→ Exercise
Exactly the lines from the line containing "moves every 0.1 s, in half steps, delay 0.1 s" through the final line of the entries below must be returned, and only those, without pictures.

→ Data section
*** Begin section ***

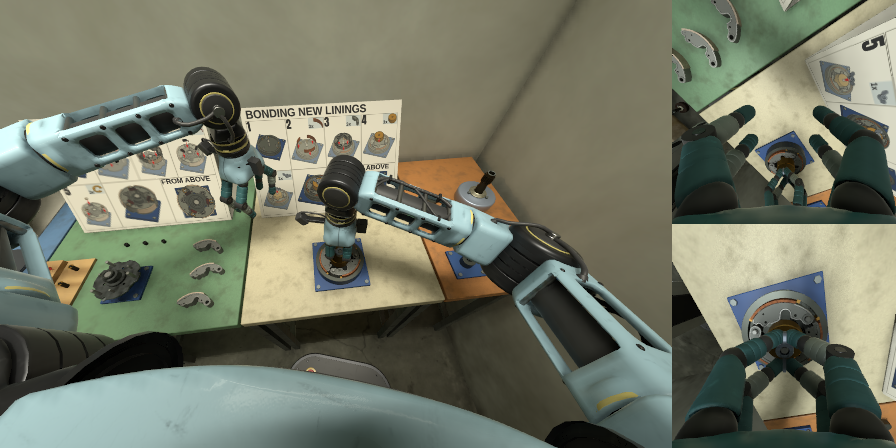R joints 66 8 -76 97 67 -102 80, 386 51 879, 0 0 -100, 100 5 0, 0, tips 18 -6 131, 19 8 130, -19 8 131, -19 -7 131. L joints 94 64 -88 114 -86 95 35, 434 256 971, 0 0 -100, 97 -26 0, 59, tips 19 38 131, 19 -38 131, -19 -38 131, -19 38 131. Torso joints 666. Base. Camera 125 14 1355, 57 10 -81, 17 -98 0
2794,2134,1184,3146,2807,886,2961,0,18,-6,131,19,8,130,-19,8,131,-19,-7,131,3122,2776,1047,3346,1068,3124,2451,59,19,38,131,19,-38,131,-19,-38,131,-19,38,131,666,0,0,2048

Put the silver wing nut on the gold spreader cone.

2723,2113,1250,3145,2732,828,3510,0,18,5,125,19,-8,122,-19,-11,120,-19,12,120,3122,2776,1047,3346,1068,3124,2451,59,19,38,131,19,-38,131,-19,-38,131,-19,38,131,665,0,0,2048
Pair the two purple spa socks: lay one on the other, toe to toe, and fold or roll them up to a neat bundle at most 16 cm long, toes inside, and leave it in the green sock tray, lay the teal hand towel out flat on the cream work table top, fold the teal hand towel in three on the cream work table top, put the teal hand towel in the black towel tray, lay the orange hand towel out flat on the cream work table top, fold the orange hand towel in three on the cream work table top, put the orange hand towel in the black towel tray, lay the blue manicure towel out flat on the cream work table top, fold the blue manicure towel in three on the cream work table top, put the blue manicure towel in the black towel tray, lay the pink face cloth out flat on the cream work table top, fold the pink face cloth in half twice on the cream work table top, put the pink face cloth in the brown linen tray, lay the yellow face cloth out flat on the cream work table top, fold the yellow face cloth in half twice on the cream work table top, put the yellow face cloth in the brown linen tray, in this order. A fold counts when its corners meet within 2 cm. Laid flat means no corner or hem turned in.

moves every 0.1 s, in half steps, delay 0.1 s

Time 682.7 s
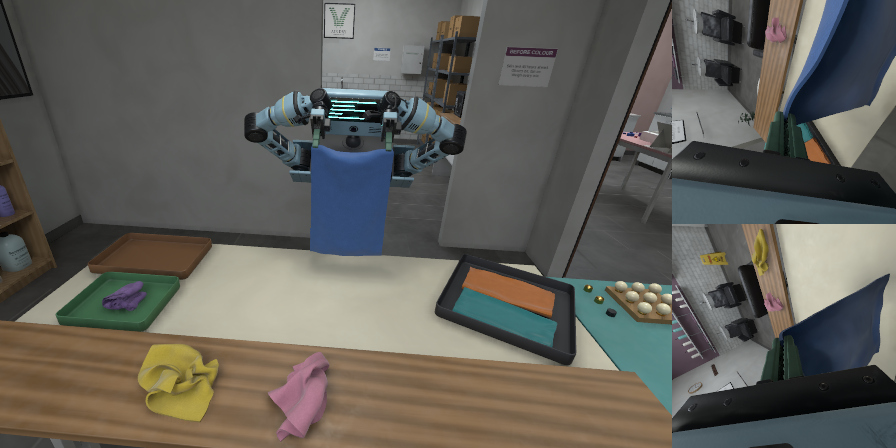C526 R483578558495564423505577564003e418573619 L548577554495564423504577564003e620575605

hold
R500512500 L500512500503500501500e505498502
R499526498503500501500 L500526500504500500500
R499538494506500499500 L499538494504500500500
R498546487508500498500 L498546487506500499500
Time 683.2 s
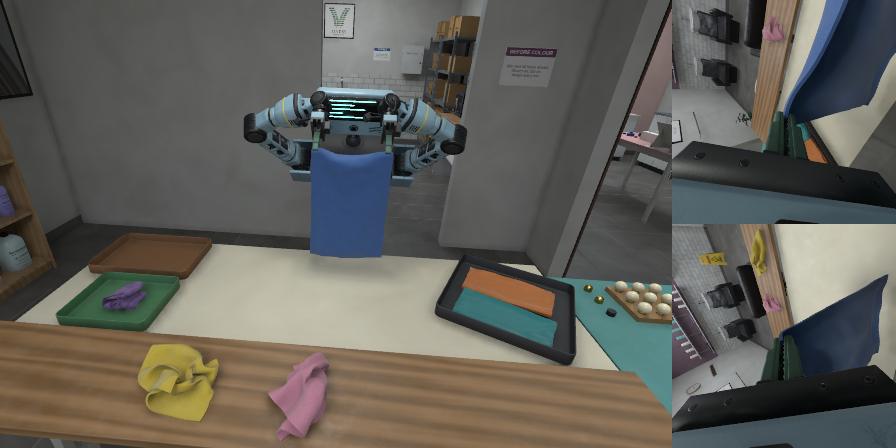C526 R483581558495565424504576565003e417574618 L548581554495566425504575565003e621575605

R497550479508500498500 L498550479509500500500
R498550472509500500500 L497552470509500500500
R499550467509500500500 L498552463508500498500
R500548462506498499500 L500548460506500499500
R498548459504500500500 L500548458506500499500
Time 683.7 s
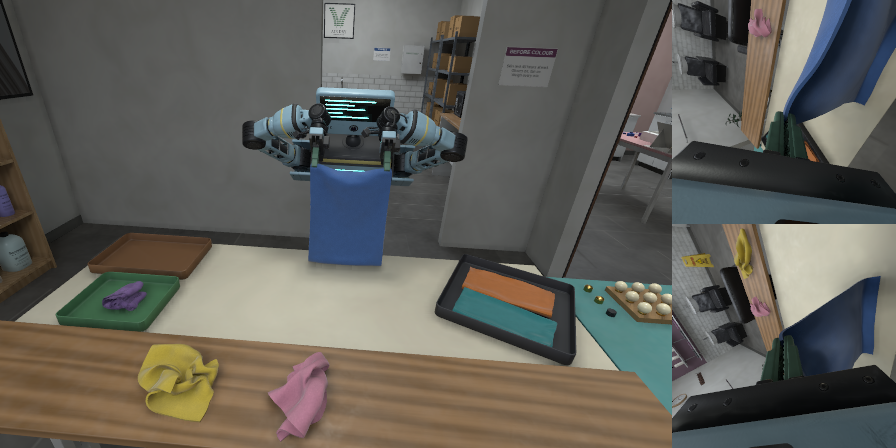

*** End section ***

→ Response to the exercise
moves every 0.1 s, in half steps, delay 0.1 s

Time 682.7 s
C526 R483578558495564423505577564003e418573619 L548577554495564423504577564003e620575605

hold
R500512500 L500512500503500501500e505498502
R499526498503500501500 L500526500504500500500
R499538494506500499500 L499538494504500500500
R498546487508500498500 L498546487506500499500
Time 683.2 s
C526 R483581558495565424504576565003e417574618 L548581554495566425504575565003e621575605

R497550479508500498500 L498550479509500500500
R498550472509500500500 L497552470509500500500
R499550467509500500500 L498552463508500498500
R500548462506498499500 L500548460506500499500
R498548459504500500500 L500548458506500499500
Time 683.7 s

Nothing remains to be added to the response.